1. Q? Is the ridge there because of the hotspot, or is the
hotspot there because of the ridge.
2. Lab experiments (corn syrup) and computer
simulations show that either could be the case.
3. Won’t know for 10s of millions of years, perhaps.
vii. It may be the case that when a supercontinent like Pangaea
breaks up, mantle plumes like Iceland are responsible for
determining exactly where the plates break.
6. Top 5:
a. Tristan de Cunha – first erupted when SAmer and Afr broke up
i. May have triggered the separation
ii. Seen in Parana (Brazil) and Etandeka (Angola/Namibia) flood
basalts that are >135 Ma old.
iii. Tristan is now at the ridge, still active
b. St. Peter and St. Paul rocks – islands at the equator in the Atlantic
Ocean. – Faulting has pulled the crust off of the mantle, exposing
mantle rock (peridotite). In fact, only place where the mantle is
exposed at the surface.
c. Azores – sit at the junction of 3 plates – NAmer, Eurasian, African.

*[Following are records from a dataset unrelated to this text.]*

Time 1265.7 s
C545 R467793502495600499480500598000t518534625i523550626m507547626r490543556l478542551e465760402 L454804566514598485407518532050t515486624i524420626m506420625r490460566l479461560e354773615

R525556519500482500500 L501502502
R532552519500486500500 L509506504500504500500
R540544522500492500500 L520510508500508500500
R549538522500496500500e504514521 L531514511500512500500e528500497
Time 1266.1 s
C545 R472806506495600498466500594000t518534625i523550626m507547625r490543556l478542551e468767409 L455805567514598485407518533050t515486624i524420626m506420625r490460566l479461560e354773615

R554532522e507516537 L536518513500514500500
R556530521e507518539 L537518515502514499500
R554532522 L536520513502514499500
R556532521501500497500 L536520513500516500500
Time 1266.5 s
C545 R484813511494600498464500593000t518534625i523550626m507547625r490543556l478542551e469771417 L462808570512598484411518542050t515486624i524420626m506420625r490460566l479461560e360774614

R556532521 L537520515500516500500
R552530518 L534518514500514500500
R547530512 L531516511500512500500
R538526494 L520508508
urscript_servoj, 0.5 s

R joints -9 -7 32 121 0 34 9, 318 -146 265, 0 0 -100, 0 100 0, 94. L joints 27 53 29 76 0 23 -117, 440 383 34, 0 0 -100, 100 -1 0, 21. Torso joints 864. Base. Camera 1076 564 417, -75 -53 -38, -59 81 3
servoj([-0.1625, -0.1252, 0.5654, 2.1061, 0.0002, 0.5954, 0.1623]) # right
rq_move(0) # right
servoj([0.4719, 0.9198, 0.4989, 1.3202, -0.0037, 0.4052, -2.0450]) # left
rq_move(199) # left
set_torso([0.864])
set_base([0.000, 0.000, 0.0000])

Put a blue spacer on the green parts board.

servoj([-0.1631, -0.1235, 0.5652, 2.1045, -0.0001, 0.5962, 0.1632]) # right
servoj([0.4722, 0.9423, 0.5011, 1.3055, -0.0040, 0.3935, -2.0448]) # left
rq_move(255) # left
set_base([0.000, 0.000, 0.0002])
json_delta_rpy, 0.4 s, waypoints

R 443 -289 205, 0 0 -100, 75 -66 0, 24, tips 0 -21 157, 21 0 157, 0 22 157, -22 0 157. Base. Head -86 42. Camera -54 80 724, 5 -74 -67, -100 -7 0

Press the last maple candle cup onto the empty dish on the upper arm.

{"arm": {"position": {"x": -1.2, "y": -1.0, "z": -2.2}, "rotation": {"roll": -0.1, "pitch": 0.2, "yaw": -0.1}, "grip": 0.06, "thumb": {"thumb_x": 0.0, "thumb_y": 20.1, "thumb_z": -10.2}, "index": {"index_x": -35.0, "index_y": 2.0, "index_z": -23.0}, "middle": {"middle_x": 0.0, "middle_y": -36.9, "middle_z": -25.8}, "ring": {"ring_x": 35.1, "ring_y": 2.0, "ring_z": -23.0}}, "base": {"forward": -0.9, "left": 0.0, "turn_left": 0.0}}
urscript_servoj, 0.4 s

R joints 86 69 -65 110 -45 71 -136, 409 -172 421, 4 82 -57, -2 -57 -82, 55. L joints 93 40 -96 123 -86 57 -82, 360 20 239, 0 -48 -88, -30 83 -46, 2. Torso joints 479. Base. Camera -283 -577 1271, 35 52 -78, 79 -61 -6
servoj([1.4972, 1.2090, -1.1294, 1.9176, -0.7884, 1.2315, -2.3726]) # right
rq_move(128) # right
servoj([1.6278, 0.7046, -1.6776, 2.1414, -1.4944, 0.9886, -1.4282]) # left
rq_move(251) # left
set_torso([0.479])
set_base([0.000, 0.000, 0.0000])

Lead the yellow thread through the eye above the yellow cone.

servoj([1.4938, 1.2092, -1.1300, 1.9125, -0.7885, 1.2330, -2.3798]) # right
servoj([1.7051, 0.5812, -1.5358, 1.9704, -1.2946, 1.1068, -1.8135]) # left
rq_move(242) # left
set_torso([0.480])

d. Afar – sits at the end of the Red Sea, and may be responsible for
opening it. More later (in last lecture).
Questions:
1) Why do Iceland’s volcanic eruptions affect Europe more than North America?
2) Iceland gets a lot of its electricity from geothermal and hydroelectric
resources. Why doesn’t it have any resources of coal or oil?
Hawaii should go before Iceland - it is the quintessential hotspot.